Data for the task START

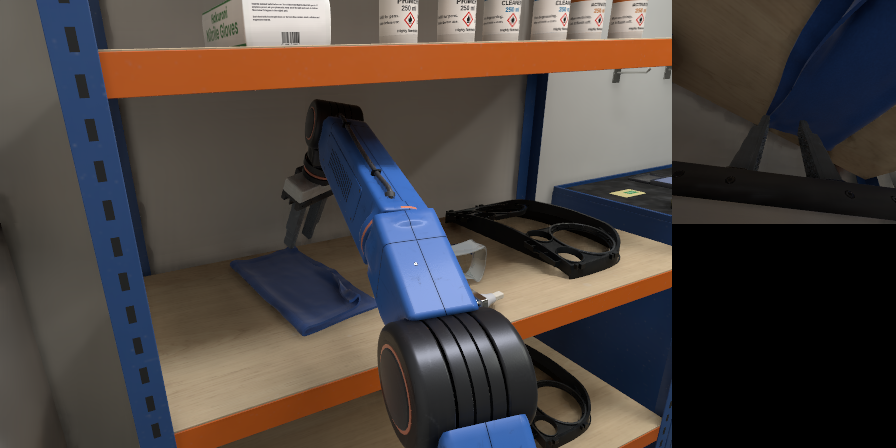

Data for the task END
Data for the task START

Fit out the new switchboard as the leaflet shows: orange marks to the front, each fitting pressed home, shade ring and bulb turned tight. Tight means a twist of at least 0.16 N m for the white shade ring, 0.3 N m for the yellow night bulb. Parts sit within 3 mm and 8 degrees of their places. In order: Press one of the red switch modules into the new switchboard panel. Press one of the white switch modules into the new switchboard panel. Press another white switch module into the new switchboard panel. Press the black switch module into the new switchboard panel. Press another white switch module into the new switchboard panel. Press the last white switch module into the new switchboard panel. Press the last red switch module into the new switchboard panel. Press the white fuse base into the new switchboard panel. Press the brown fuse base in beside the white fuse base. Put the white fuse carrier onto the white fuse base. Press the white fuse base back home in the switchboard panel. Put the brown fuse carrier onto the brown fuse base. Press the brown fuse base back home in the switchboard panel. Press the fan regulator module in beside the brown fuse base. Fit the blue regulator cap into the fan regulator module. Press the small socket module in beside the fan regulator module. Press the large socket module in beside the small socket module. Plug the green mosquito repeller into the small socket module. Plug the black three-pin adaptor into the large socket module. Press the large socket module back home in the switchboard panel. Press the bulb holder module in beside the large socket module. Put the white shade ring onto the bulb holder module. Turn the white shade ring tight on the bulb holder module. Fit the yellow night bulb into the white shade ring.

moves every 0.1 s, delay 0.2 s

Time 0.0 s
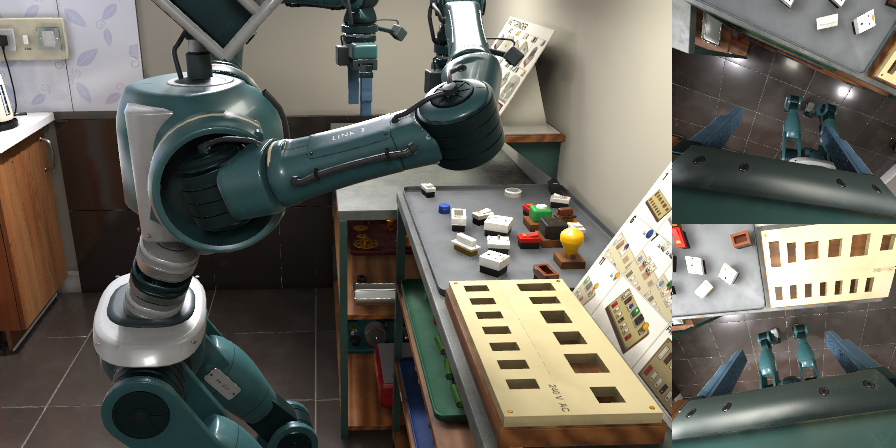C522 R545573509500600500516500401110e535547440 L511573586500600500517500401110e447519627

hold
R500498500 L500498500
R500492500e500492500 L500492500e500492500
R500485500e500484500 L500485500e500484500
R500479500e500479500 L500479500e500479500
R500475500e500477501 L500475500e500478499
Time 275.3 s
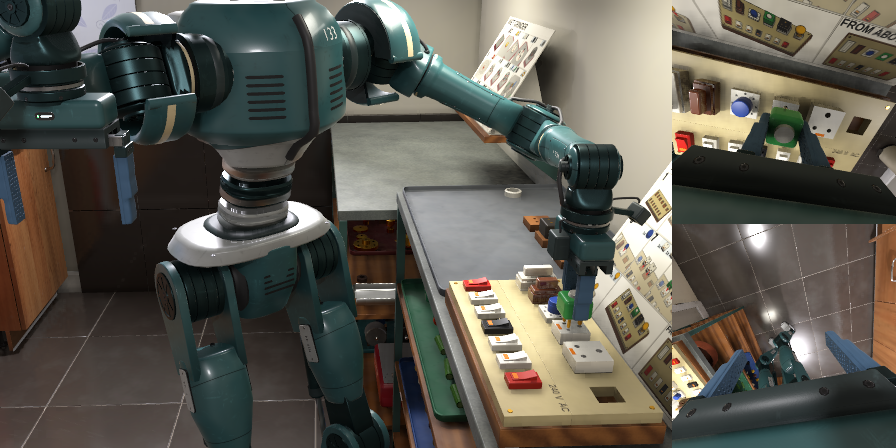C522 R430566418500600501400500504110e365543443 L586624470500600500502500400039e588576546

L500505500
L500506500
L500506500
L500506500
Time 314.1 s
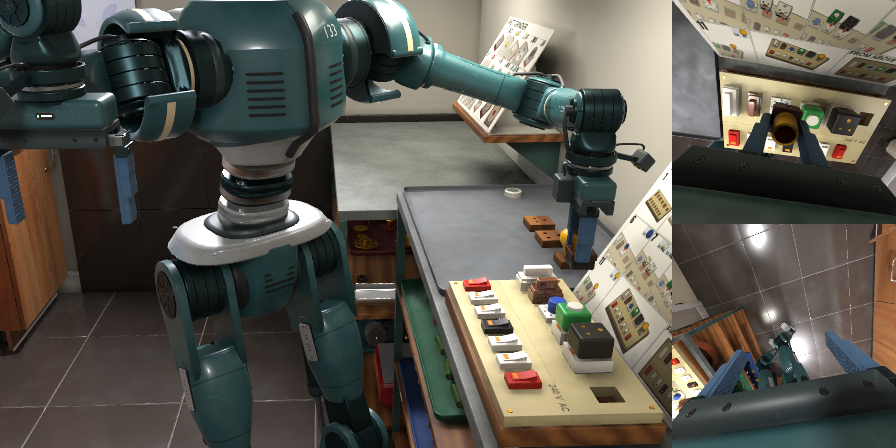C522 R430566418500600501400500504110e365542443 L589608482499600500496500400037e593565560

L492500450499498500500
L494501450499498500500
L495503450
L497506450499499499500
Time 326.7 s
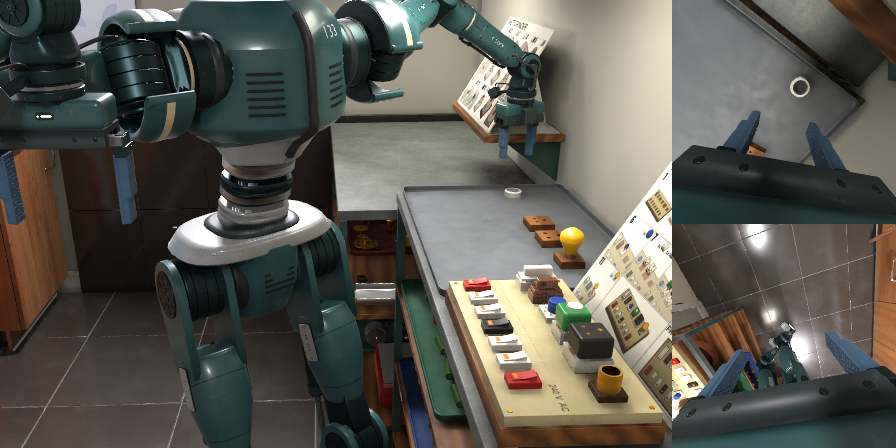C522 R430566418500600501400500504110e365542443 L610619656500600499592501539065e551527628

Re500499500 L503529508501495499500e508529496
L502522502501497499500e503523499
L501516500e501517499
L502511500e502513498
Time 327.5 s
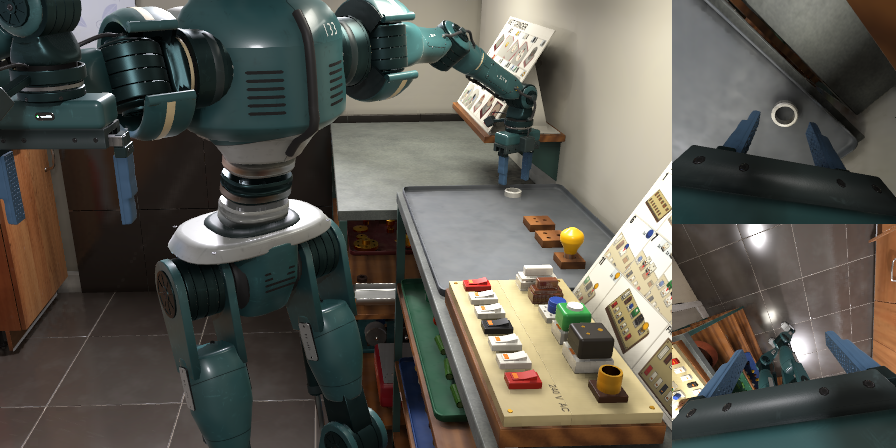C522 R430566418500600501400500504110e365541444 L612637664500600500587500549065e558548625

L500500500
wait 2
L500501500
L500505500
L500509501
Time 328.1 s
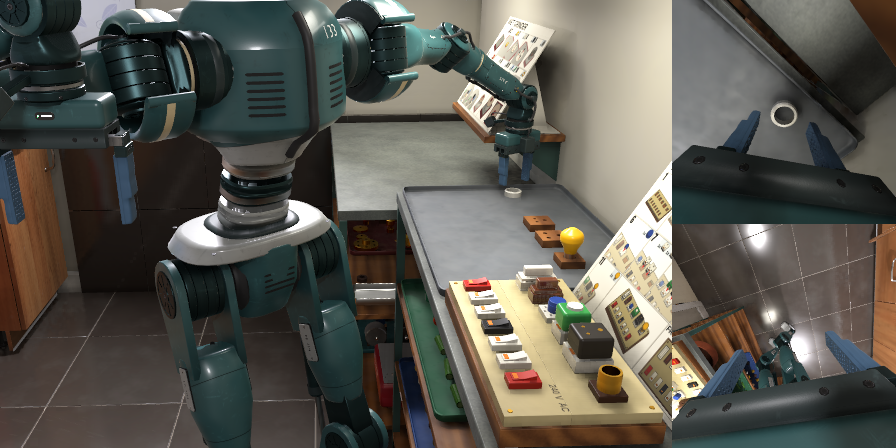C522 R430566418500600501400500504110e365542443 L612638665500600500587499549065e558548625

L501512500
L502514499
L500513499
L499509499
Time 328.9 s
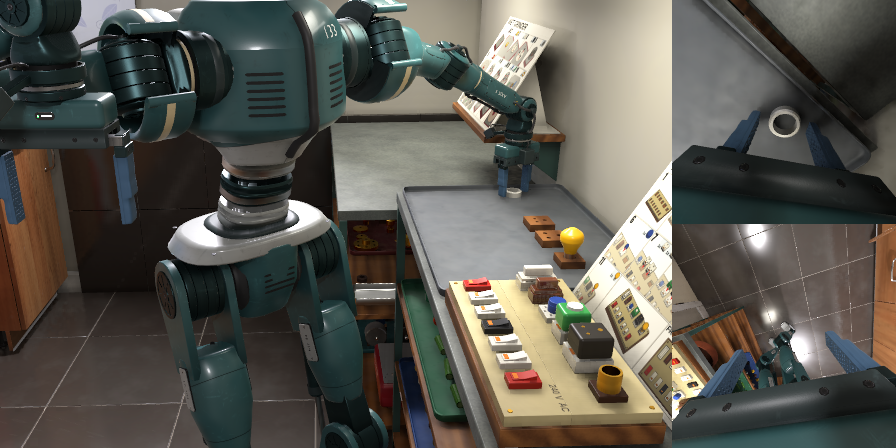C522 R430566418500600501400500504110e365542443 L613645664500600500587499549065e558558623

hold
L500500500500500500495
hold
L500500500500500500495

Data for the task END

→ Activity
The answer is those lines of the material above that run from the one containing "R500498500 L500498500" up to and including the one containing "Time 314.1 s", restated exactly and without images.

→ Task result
R500498500 L500498500
R500492500e500492500 L500492500e500492500
R500485500e500484500 L500485500e500484500
R500479500e500479500 L500479500e500479500
R500475500e500477501 L500475500e500478499
Time 275.3 s
C522 R430566418500600501400500504110e365543443 L586624470500600500502500400039e588576546

L500505500
L500506500
L500506500
L500506500
Time 314.1 s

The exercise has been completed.